It is evidently a problem that Firefox doesn’t gracefully shut
down when receiving SIGTERM: we loose leak reports, and the IPC
subsystem occasionally trips up.

> The problem is that we do not wait a reasonable amount of time for
> the shutdown of the application, but kill it immediately after
> receiving the response for the `quit` command. Hereby the browser
> doesn't have any time to properly shutdown itself.

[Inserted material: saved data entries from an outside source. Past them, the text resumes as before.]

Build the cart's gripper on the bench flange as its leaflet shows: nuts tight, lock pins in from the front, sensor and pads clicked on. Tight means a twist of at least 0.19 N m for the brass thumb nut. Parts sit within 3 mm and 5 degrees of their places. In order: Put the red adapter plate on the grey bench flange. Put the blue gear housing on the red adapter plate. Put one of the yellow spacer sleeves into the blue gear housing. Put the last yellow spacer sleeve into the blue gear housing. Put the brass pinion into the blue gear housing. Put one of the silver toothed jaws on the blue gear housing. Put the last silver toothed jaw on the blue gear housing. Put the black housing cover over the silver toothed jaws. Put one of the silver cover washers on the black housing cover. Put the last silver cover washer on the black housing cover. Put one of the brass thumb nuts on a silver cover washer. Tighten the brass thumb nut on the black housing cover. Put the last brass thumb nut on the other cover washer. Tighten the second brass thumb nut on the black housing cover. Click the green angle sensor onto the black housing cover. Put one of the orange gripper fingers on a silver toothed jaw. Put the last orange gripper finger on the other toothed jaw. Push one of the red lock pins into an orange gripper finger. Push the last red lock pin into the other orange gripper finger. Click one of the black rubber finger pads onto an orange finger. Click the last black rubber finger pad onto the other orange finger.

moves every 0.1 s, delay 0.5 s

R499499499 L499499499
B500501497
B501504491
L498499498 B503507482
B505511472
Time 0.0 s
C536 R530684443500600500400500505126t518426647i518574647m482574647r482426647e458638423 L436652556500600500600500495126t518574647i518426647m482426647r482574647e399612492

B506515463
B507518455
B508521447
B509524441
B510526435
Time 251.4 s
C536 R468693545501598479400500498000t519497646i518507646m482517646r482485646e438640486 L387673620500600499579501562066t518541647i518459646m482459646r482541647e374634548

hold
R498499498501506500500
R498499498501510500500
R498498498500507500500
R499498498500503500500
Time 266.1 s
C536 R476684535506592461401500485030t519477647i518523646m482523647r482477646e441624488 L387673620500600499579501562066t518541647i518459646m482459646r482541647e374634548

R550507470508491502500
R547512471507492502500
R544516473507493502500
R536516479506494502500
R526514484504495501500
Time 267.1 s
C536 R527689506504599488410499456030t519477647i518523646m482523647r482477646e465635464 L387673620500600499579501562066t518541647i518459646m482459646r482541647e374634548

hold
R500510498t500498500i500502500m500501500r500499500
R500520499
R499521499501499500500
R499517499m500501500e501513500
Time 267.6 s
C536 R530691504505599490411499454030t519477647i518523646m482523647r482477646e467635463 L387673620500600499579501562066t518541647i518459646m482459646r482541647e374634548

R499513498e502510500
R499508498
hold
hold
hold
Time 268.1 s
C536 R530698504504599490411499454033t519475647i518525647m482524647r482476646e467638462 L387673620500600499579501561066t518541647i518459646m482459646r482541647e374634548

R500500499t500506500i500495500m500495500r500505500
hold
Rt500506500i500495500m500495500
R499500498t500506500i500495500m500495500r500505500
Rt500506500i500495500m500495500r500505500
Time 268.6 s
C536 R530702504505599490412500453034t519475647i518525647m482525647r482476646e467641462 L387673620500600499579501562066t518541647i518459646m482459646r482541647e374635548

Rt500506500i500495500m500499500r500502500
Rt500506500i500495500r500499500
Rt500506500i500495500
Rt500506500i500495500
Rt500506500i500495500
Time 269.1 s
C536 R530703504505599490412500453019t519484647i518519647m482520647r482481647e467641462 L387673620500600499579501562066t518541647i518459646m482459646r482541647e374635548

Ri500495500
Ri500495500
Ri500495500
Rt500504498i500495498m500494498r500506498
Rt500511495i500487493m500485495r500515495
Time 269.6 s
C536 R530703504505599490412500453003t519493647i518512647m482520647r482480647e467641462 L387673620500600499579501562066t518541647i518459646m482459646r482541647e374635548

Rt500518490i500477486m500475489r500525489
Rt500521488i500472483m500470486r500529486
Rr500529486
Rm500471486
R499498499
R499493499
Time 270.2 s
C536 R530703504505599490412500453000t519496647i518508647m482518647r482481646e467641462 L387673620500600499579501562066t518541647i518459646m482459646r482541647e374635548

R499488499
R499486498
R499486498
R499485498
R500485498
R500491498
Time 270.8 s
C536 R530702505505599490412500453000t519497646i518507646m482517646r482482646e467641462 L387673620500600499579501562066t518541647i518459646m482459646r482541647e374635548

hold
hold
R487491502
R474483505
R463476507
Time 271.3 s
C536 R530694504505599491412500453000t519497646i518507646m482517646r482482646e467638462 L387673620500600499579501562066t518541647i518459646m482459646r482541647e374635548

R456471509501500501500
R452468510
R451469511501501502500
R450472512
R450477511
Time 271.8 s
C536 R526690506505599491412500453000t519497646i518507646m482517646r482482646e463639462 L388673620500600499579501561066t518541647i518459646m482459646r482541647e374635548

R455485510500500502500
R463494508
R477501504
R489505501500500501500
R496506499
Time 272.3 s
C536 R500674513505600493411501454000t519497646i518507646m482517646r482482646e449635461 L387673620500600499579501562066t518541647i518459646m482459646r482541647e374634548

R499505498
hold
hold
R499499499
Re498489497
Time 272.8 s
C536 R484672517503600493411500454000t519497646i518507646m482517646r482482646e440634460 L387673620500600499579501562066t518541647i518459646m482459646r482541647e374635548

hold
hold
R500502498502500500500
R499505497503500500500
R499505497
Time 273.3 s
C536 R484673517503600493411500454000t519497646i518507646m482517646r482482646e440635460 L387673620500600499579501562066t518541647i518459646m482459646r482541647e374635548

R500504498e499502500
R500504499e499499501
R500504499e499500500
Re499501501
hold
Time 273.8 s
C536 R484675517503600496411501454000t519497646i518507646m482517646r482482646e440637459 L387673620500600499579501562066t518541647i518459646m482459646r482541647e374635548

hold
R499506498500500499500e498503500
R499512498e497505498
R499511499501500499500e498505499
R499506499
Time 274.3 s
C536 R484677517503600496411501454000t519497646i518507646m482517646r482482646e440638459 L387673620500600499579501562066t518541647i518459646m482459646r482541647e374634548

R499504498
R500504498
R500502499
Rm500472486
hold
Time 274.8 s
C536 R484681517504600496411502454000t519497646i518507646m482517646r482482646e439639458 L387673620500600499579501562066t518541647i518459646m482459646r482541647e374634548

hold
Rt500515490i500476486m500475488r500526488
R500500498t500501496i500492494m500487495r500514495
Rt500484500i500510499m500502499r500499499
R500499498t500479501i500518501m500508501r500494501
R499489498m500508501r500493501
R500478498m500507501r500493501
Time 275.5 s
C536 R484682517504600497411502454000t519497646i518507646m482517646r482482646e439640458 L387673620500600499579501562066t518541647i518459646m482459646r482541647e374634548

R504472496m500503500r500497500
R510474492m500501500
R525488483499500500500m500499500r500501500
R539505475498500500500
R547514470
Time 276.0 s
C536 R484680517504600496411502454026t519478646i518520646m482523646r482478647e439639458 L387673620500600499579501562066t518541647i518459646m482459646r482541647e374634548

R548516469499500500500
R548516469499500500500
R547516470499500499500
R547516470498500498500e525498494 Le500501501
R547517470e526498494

This is a tertiary problem _caused_ by what I described.  It is
true that we should wait for the process shut down, but that
would be guaranteed by SIGTERM had Firefox respected that signal.
The meaning of SIGTERM is to request termination of a process.
Unlike SIGKILL, it can be caught by the process to perform
graceful deallocation of resources and safe cleanup of state when
appropriate.

Because Firefox lacks this safety guarantee we need work around the
problem.  Reviewing some geckodriver code this morning, I found that
the DeleteSession handler appears to send Marionette:Quit:

>             DeleteSession => {
>                 let mut body = BTreeMap::new();
>                 body.insert("flags".to_owned(), vec!["eForceQuit".to_json()].to_json());
>                 (Some("quit"), Some(Ok(body)))
>             },

Marionette:Quit causes Services.startup.quit to be called and for
Firefox to begin its shutdown route.  It’s unclear to me if the
eForceQuit bitmask causes certain cleanup steps to be skipped or
not.

Whereas the WebDriverHandler::delete_session helper function is
called when the session is ended implicitly after closing the last
window:

>     fn delete_session(&mut self, _: &Option<Session>) {
>         if let Ok(connection) = self.connection.lock() {
>             if let Some(ref conn) = *connection {
>                 conn.close();
>             }
>         }
>         if let Some(ref mut runner) = self.browser {
>             debug!("Stopping browser process");
>             if runner.stop().is_err() {
>                 error!("Failed to kill browser process");
>             };
>         }
>         self.connection = Mutex::new(None);
>         self.browser = None;
>     }

This effectively means we shut down the Firefox process in two
different ways.  When DELETE /session/{session id} is hit, we first
ask Firefox to quit then try to stop the process prematurely, and
when the last window implicitly ends the session, we simply kill the
process.

Iff we can trust Marionette:Quit to always provide a response whilst
the application is being shut down (this has been a problem in the
past, maybe it is fixed now) the right fix would appear to be to
make DeleteSession call delete_session, then modify this helper
function to send Marionette:Quit, then use std::process::Child::wait
instead of ::kill to allow time for the process to exit.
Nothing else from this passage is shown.